Bu tepeden inmeci güvenlik doktrini — bazılarının deyimiyle “Doval doktrini” — en azından kısmen İsrail’den esinlendiği aşikâr ve İsrail’le dayanışmanın çevrimiçi gösterisinde göze çarpan popüler kültür militarizmiyle rahatça örtüşüyor.

Hindutva ekosistemi, düşmanlarına karşı militarist bir kabadayılık sergileyen İsrail’i bariz biçimde örnek alıyor ve Hindistan’ın da onu takip etmesini istiyor.

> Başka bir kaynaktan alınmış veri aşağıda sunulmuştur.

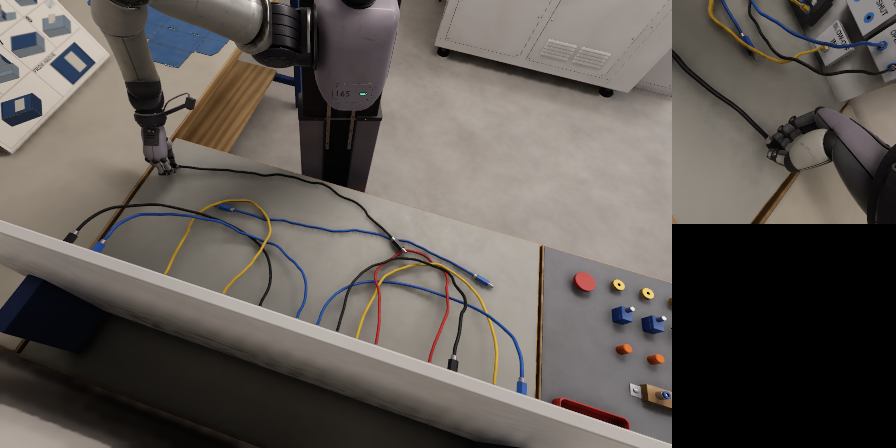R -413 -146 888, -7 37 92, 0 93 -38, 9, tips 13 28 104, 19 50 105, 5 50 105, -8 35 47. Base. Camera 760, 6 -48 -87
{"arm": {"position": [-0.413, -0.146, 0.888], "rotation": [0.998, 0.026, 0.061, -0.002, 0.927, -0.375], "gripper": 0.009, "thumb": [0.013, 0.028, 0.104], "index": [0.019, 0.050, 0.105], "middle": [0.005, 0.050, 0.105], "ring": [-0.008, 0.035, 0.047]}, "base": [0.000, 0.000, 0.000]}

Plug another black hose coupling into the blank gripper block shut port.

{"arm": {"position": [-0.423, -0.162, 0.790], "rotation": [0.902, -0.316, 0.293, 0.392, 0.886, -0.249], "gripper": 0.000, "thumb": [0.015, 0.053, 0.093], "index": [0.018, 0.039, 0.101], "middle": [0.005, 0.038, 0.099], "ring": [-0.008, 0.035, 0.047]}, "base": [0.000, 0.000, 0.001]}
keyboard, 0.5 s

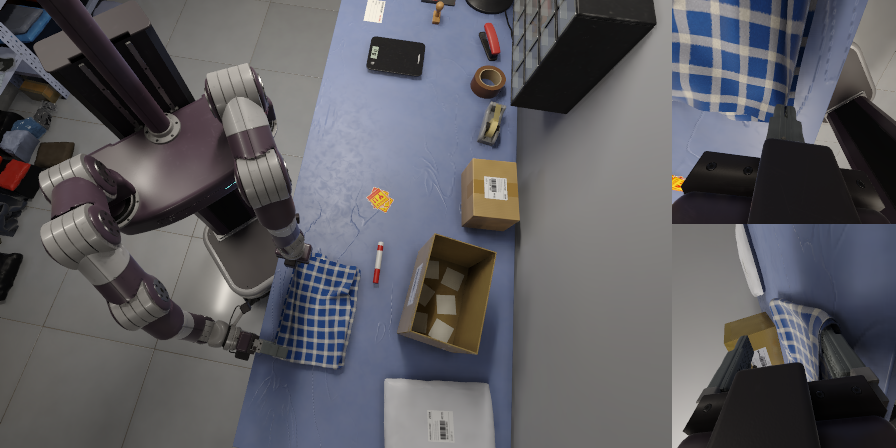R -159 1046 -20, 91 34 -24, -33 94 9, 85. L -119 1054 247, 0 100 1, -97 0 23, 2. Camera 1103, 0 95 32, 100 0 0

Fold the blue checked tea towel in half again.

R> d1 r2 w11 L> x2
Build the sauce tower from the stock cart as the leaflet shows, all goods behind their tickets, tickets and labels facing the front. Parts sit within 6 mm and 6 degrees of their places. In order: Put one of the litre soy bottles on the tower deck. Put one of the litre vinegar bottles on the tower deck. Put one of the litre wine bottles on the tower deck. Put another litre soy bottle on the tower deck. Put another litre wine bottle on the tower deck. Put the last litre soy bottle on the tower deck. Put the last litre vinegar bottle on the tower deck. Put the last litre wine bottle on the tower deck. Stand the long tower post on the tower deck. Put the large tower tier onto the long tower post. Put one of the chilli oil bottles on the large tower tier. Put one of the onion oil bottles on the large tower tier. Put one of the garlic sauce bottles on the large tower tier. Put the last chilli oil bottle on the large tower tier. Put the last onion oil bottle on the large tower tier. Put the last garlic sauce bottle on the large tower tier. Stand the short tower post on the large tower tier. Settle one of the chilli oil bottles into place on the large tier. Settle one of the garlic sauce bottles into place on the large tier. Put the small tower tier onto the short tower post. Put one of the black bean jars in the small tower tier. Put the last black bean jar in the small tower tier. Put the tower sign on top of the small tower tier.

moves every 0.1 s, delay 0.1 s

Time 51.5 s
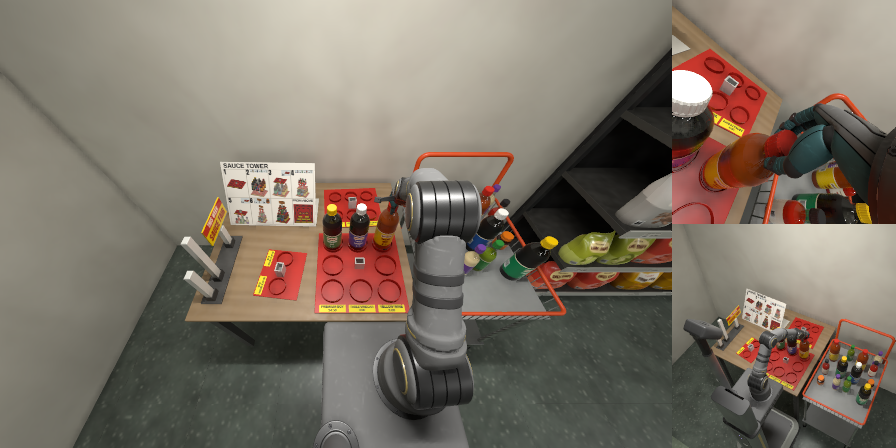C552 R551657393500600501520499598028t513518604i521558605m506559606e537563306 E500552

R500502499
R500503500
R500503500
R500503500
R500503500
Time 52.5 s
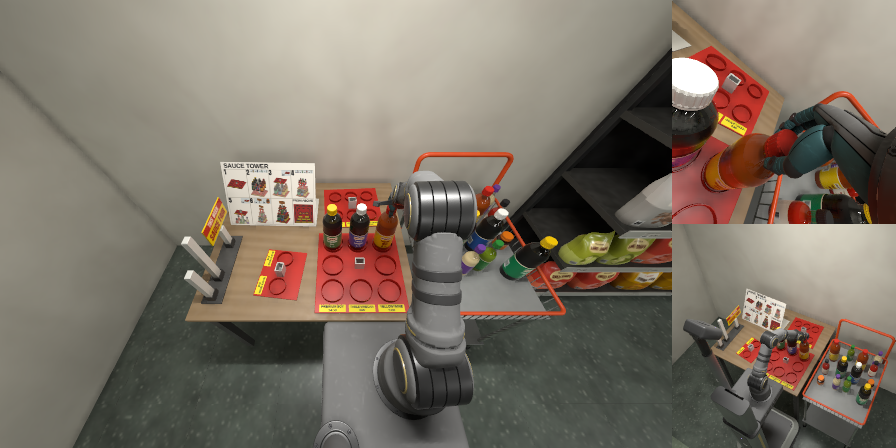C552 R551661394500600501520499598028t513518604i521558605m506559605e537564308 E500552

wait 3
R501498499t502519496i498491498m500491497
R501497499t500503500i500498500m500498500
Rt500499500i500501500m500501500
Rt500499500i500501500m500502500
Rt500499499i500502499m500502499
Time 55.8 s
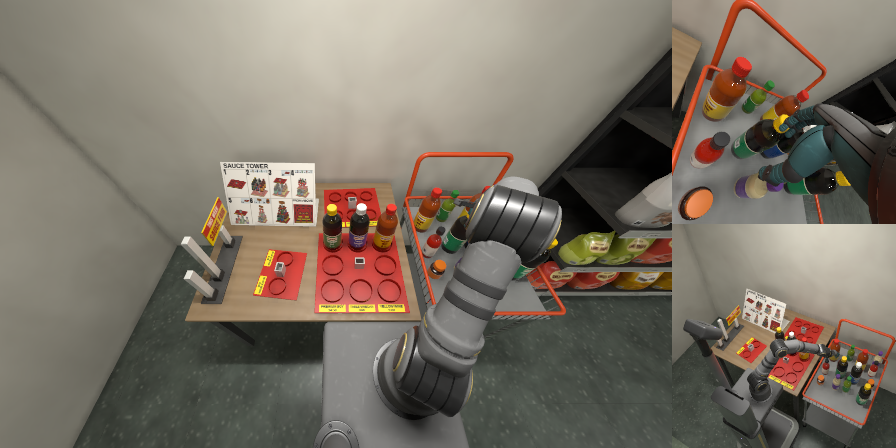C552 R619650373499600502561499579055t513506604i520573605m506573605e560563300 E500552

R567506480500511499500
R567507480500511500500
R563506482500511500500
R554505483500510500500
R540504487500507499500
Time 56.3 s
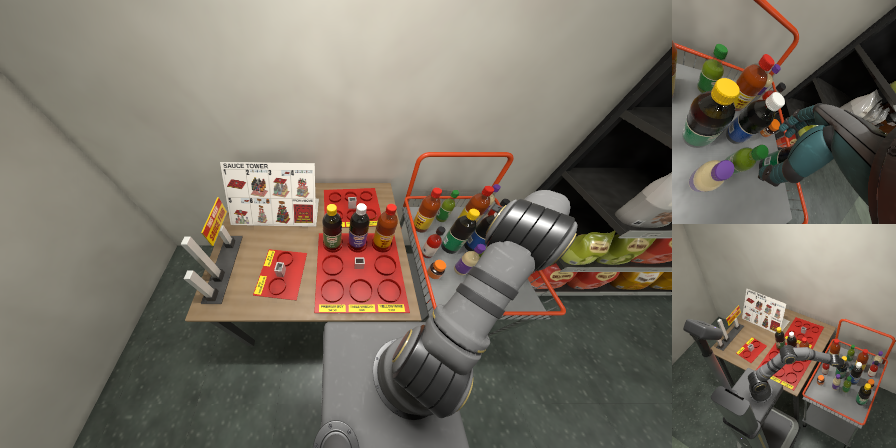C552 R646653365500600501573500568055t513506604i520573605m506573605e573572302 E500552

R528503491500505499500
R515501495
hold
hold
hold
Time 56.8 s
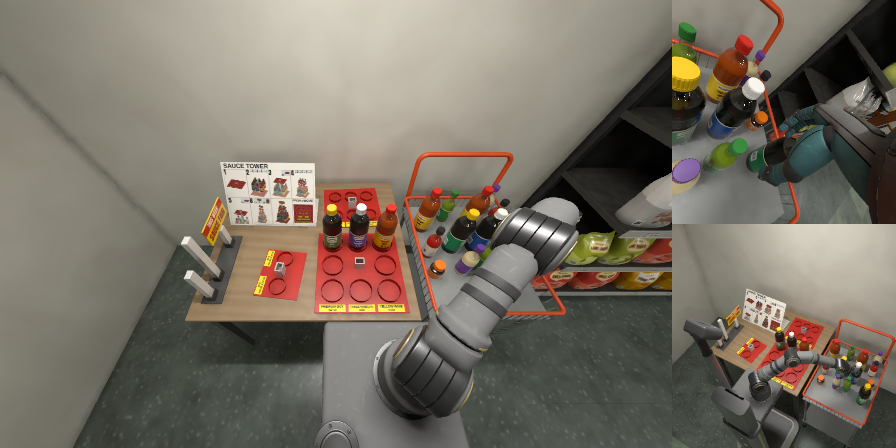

Ancak Hindutva-Siyonizm ilişkisindeki diğer her şey gibi bu hiper militarizmin de ideolojik bir bağlamdan yoksun olmadığını belirtmek önemli. İki “Ps” —Filistin ve Pakistan— ile kendini gösteren, algılanan İslamcı tehdit tarafından kuşatılmış olma duygusu tarafından sağlam bir şekilde destekleniyor. Dolayısıyla, Hindutva ve İsrailli elitler arasındaki dayanışmanın altını kazıdığımızda, daha içgüdüsel bir şey —düşmanla hiç bitmeyen bir savaş halinde olmanın derinlere yerleşmiş stratejik paranoyası tarafından çerçevelenen kalıcı bir siyasi korku psikozu— buluyoruz.

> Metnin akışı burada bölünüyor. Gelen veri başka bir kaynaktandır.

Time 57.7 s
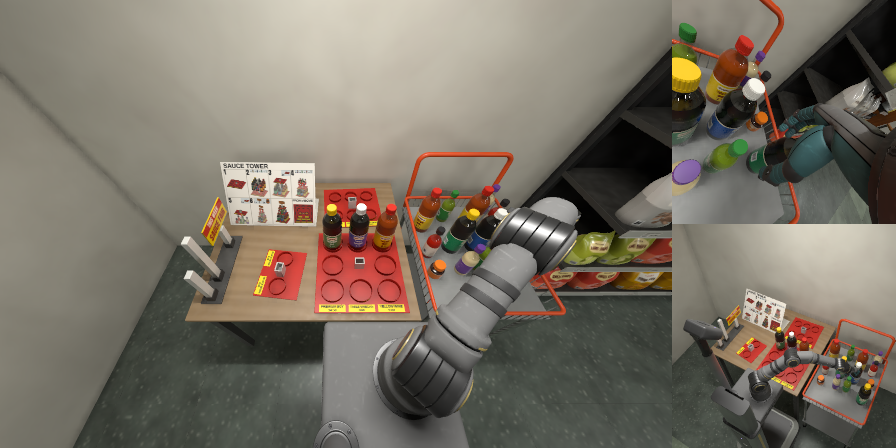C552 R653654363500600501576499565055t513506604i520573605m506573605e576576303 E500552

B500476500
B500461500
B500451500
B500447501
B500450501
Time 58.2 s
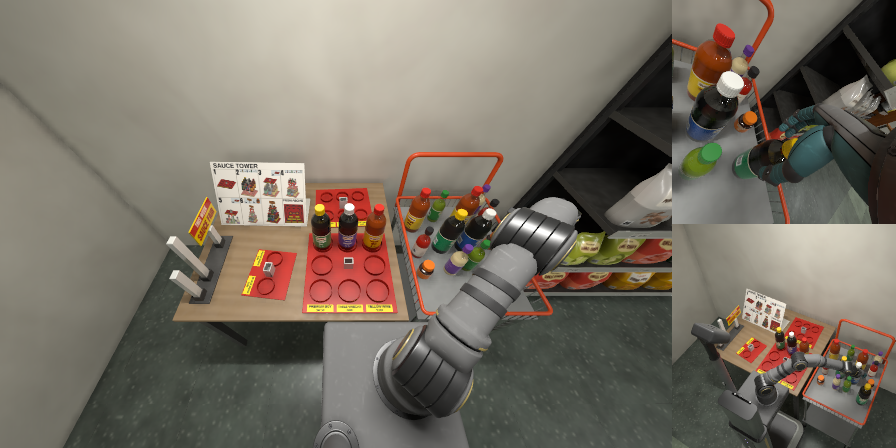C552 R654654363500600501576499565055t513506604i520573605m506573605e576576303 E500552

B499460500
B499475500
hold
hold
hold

Sonuç olarak, modern Hindutva ekosistemi etno devletçi, hiper milliyetçi hayallerini İsrail devleti üzerinden yaşatıyor. Modern Hindu milliyetçi elit, Siyonist projede kendi Hindu Raştra planının somut bir sonucunu görüyor. İsrail soyut bir hayal olmadığını, adım adım sonuca giden bir yol olduğunu gösteriyor. Fakat unuttukları şey, Siyonist projenin başarısının büyük bir kısmını savaş sonrası dönemde ABD ve Avrupa tarafından sunulan olağanüstü düzeydeki mali yardıma ve kararlı siyasi desteğe borçlu olduğu. Hindistan için bunların hiçbiri mevcut değil. Batı ile artan yakınlığına rağmen Yeni Delhi, Tel Aviv’in Batılı siyasi elitlerden aldığı desteğin bir kısmına bile sahip değil. Bu durum yakın zamanda da değişmeyecek. Dolayısıyla, Hindutva projesinin İsrail’e yönelik göz kamaştırıcı sevgisi gerçek bir jeopolitik dayanaktan yoksun kalmaya ve kırılgan bir ideolojik kardeşlik üzerinde işlemeye devam ediyor.